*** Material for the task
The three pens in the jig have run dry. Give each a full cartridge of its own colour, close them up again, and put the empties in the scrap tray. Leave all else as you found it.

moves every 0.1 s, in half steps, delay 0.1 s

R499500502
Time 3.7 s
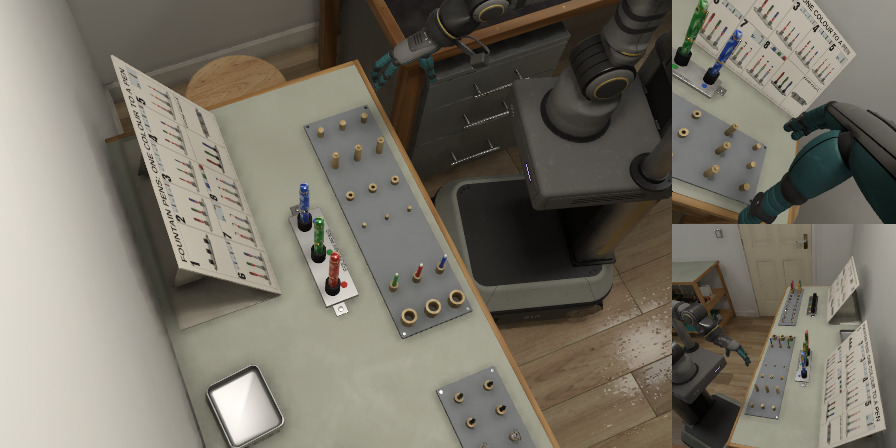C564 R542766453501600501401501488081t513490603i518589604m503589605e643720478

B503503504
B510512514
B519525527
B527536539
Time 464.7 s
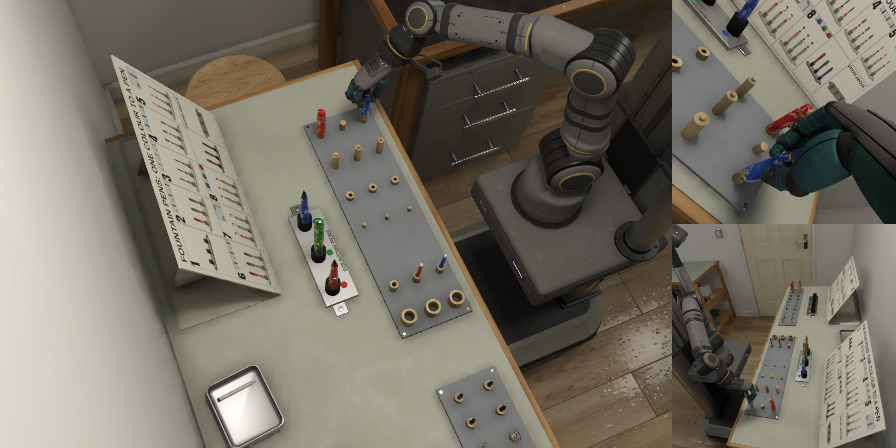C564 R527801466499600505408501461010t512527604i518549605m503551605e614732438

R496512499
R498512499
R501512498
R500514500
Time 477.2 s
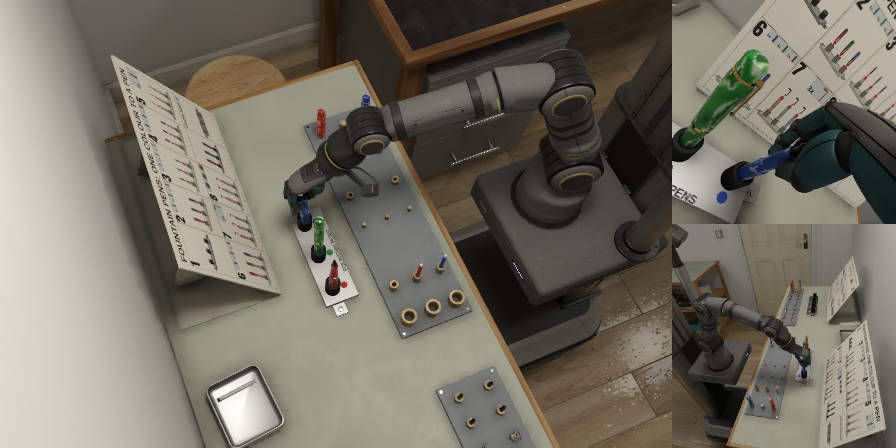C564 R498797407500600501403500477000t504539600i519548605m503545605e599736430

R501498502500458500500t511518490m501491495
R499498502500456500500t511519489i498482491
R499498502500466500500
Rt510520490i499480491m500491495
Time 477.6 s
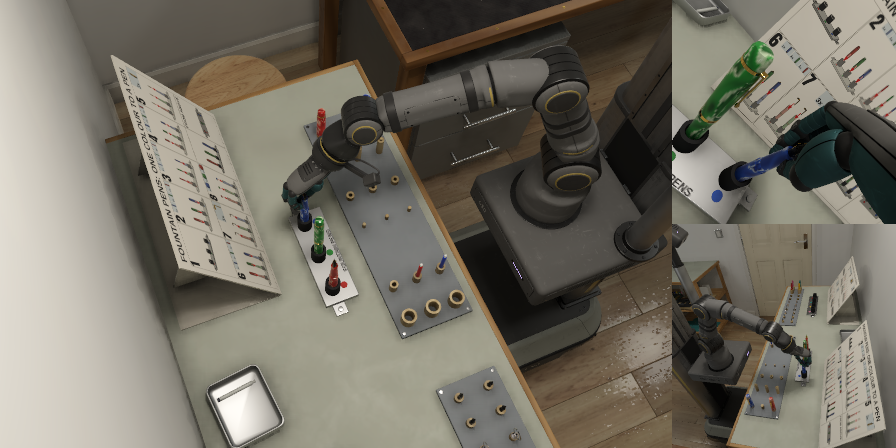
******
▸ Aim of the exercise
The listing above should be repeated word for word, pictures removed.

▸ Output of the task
The three pens in the jig have run dry. Give each a full cartridge of its own colour, close them up again, and put the empties in the scrap tray. Leave all else as you found it.

moves every 0.1 s, in half steps, delay 0.1 s

R499500502
Time 3.7 s
C564 R542766453501600501401501488081t513490603i518589604m503589605e643720478

B503503504
B510512514
B519525527
B527536539
Time 464.7 s
C564 R527801466499600505408501461010t512527604i518549605m503551605e614732438

R496512499
R498512499
R501512498
R500514500
Time 477.2 s
C564 R498797407500600501403500477000t504539600i519548605m503545605e599736430

R501498502500458500500t511518490m501491495
R499498502500456500500t511519489i498482491
R499498502500466500500
Rt510520490i499480491m500491495
Time 477.6 s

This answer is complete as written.